2022-07-06 02:27潘文志龍愉良周達新葛均波
中國介入心臟病學雜志 2022年6期
關鍵詞:瓣膜夾子器械

潘文志 龍愉良 周達新 葛均波

二尖瓣反流(mitral regurgitation,MR)是最常見的瓣膜性心臟病之一[1-2]。如果不進行干預,中重度MR會導致心功能不全、心房顫動、肺動脈高壓等并發(fā)癥發(fā)生,并增加住院率和死亡率[3]。然而,由于手術高風險或漏診,只有15%的中重度MR患者接受手術[4]。經導管治療MR具有創(chuàng)傷小、可重復進行等優(yōu)勢,近年來各種基于外科二尖瓣修復術式的微創(chuàng)治療被應用于臨床,如經導管緣對緣修復(transcatheter edge-to-edge repair,TEER)技術[5-6]、經導管二尖瓣瓣環(huán)成形術[7-8]、經導管二尖瓣置換術[9]等,其中TEER是目前應用最廣泛、證據最多的MR介入治療技術[10]。為了詳細介紹TEER技術的新進展,本文將從TEER的定義、分類以及技術更新三個方面進行闡述。

1 TEER的定義

2020年美國心臟病學會/美國心臟協(xié)會(American College of Cardiology/American Heart Association,A C C/A H A)的瓣膜病管理指南[11]將經導管緣對緣修復技術單獨命名為tanscatheter edgeto-edge repair,簡稱T E E R,以區(qū)別于其他的經導管二尖瓣修復(transcatheter mitral valve repair,TMVR)技術以及經導管二尖瓣置換術(transcatheter mitral valve replacemen t,TM V R),體現(xiàn)出最新版瓣膜病指南對TEER技術的強調和肯定。

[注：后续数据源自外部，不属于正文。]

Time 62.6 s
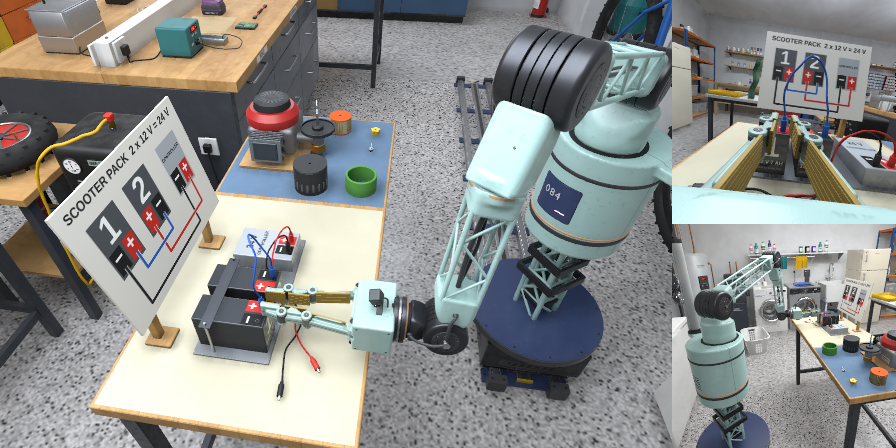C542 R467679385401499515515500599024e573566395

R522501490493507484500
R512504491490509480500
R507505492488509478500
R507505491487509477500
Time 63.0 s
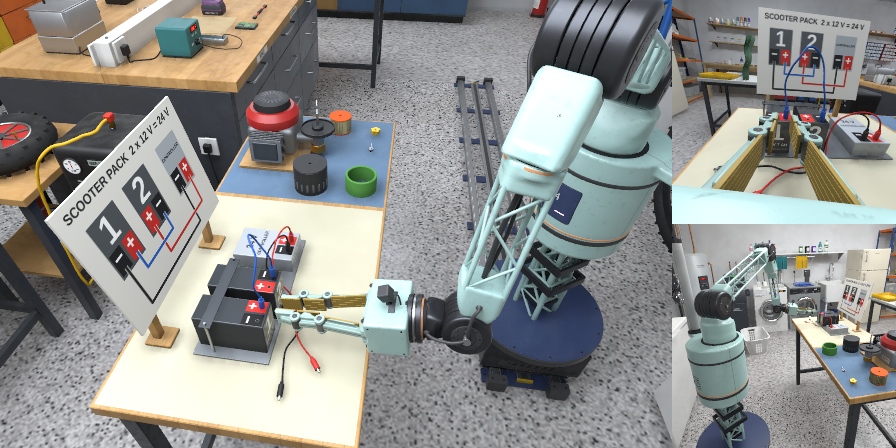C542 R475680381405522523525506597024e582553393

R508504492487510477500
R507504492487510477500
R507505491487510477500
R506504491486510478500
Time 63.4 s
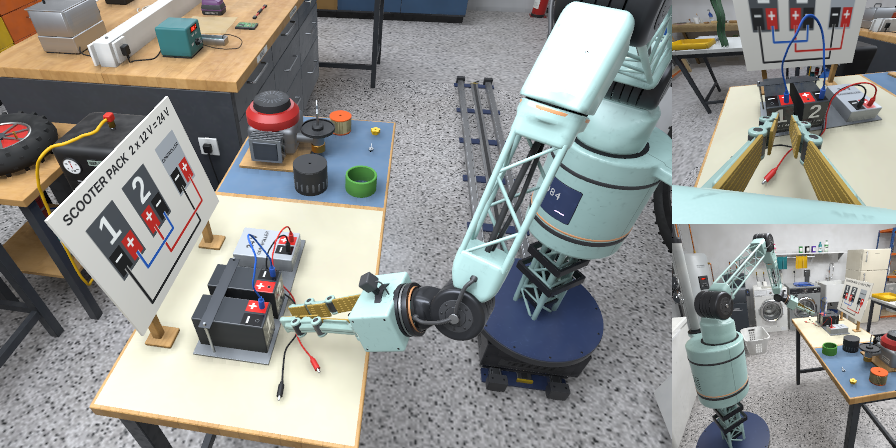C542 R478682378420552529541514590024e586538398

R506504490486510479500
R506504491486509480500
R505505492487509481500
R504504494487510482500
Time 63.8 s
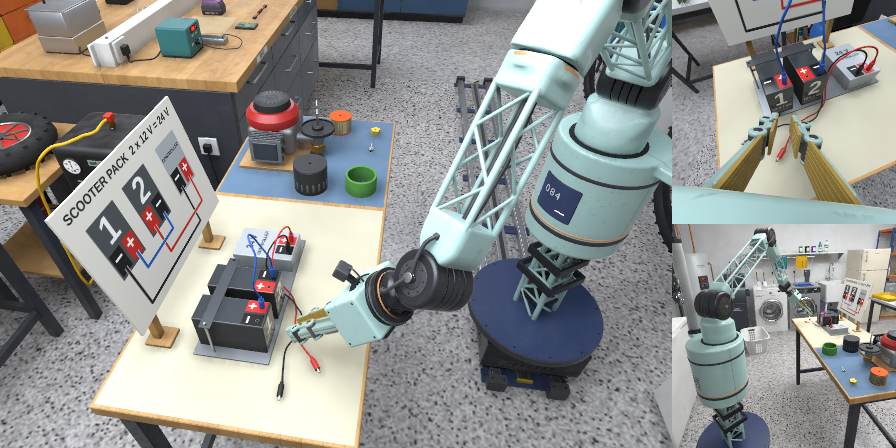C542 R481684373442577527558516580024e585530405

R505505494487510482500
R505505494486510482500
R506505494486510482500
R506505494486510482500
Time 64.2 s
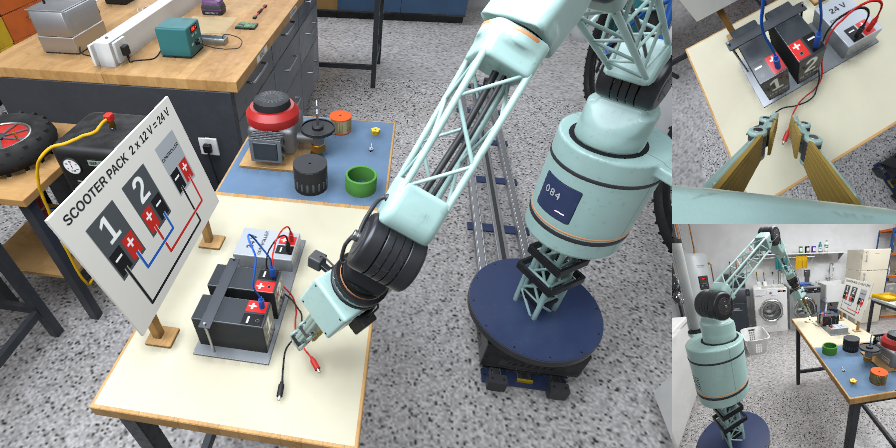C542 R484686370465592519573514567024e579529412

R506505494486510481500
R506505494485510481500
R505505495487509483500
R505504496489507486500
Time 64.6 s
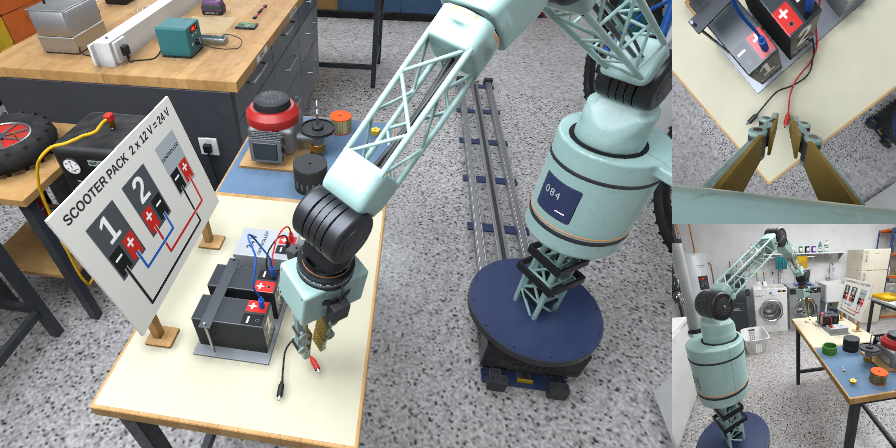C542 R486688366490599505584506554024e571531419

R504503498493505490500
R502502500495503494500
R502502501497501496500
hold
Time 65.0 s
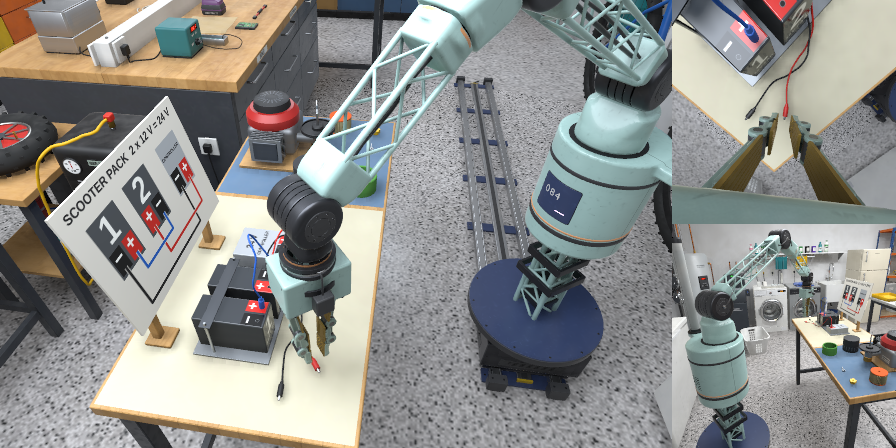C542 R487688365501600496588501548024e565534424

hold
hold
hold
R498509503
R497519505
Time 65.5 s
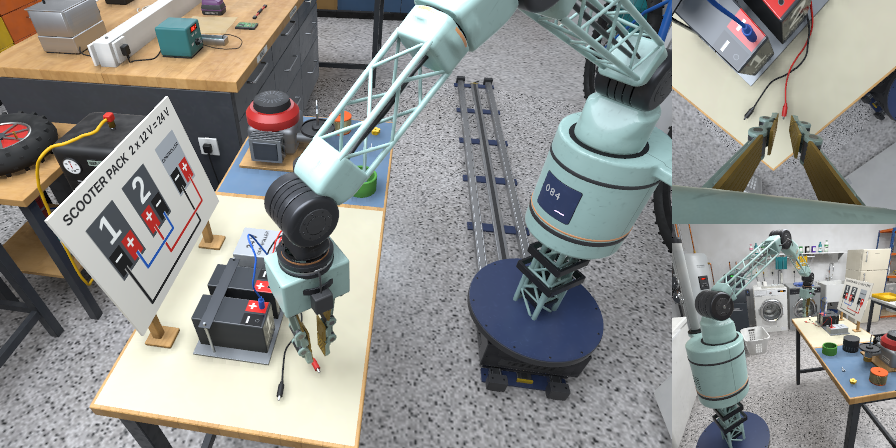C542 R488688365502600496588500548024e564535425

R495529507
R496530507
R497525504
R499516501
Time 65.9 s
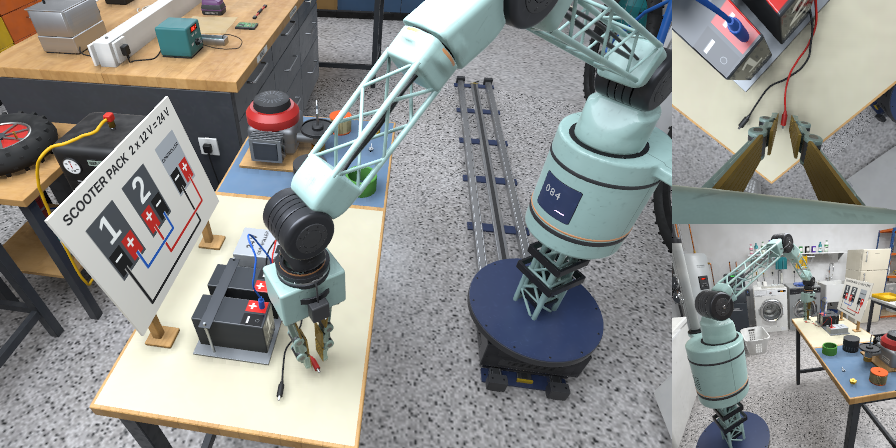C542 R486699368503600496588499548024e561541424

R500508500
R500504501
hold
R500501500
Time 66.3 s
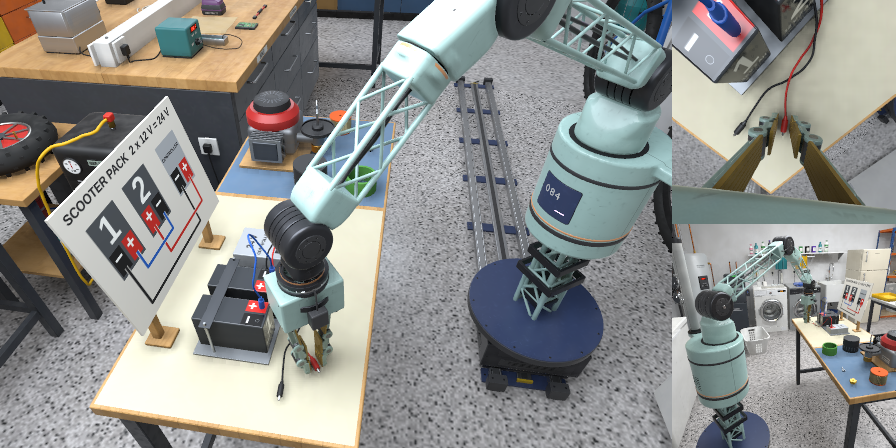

但2020年ACC/AHA的瓣膜病管理指南并未對TEER進行定義。 筆者目前將TEER定義為一項基于外科二尖瓣緣對緣修復術的經導管介入技術[12],其采用二尖瓣夾合裝置,經股靜脈或心尖路徑置入,在超聲及X線引導下夾住MR區(qū)的前、后瓣葉并使之接合,使心臟收縮期時瓣葉之間間歇減少或消失,而舒張期時瓣口變成雙孔或多孔,從而達到減少或消除MR的效果。雖然目前也有采用非夾合裝置如使用介入下縫合瓣葉的技術(如MitraStitch),但因為完成病例少,技術尚未成熟,故本定義(本文)中尚未將之列入。

2 TEER的器械分類

2.1 TEER器械夾合裝置的分類

鎖定裝置是二尖瓣夾子的核心部件,其作用是在捕獲夾合二尖瓣葉后防止夾子打開。由于人體心臟一天跳動十萬次,而鎖定裝置稍有失效即可引起夾子微張開,繼而影響效果甚至引起夾子脫落,因此,鎖定裝置是二尖瓣夾子研發(fā)難點。目前,國際上主要有兩種TEER器械,而國內目前有近十種TEER器械在研發(fā)中。筆者梳理目前所有TEER器械,總體上將目前TEER器械(二尖瓣夾子)根據鎖定方式分為三類。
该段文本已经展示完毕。